Deep Dish Pizza
 
Prep time
Cook time
Total time
 
Author:
Recipe type: Main
Cuisine: American
Serves: 9
Ingredients
  • CRUST:
  • 6 eggs, separated
  • ½ tsp cream of tartar
  • ½ cup Jay Robb unflavored egg white Or whey protein
  • 3 oz cream cheese, softened (OR reserved yolks if dairy free)
  • Spices (if desired)
  • OPTIONAL TOPPINGS:
  • Low-Sugar Marinara (Mario Batali Brand = no soybean oil and no sugar)
  • Italian Sausage
  • Pepperoni
  • Mushrooms
  • Onions
  • Peppers
  • Bacon
  • 8 ounces Mozzarella Cheese/Goat Cheese/Feta
  • Olives
Instructions
  1. Preheat oven to 375 degrees F. Separate the eggs and whip the whites and cream of tartar until very stiff (I use a stand mixer and let it go for 5 minutes).

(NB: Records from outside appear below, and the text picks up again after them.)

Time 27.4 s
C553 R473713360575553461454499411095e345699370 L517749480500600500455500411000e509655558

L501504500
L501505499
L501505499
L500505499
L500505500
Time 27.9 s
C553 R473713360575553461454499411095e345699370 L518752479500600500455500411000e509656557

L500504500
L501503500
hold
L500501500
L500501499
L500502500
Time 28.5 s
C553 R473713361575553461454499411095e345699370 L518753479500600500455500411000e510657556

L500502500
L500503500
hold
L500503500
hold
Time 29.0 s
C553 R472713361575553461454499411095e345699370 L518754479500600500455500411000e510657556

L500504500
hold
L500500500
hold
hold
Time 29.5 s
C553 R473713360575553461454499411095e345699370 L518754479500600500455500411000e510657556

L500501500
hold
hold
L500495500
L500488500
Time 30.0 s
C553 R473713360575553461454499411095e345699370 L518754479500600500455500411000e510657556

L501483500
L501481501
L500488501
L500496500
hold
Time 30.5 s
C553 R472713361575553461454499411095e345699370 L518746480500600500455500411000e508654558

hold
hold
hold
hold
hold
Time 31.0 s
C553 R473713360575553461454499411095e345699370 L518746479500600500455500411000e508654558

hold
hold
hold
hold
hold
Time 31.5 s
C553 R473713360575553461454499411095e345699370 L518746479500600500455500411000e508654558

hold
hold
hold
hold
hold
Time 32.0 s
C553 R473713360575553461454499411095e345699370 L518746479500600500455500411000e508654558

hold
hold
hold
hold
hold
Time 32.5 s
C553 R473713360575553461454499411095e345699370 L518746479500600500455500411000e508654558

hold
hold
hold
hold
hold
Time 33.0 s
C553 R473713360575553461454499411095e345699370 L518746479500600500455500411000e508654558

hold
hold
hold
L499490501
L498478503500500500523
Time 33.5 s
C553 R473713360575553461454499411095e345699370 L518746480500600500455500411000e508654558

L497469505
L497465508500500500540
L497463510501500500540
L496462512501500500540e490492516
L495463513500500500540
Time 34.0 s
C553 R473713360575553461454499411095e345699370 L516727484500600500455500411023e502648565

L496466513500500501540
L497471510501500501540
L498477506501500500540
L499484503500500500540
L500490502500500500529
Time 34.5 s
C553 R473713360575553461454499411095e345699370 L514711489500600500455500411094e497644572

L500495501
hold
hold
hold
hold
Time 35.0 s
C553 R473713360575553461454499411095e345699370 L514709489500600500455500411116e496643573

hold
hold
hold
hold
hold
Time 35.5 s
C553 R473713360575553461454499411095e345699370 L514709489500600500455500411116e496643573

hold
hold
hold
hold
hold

Slowly sift in the protein powder to the whites.
  2. Using a spatula, gently fold the cream cheese (or reserved yolks if dairy free) into the whites.
  3. Spray a lasagna pan or cast iron skillet with coconut oil spray and spoon the mixture into it. Bake for 18 minutes.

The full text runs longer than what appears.